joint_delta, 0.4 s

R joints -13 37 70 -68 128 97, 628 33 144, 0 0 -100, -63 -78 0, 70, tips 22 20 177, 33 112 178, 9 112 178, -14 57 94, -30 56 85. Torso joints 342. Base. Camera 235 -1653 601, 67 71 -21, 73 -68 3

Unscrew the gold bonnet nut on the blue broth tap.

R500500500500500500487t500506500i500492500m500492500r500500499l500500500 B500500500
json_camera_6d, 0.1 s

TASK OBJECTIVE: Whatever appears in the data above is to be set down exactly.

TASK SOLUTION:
joint_delta, 0.4 s

R joints -13 37 70 -68 128 97, 628 33 144, 0 0 -100, -63 -78 0, 70, tips 22 20 177, 33 112 178, 9 112 178, -14 57 94, -30 56 85. Torso joints 342. Base. Camera 235 -1653 601, 67 71 -21, 73 -68 3

Unscrew the gold bonnet nut on the blue broth tap.

R500500500500500500487t500506500i500492500m500492500r500500499l500500500 B500500500
json_camera_6d, 0.1 s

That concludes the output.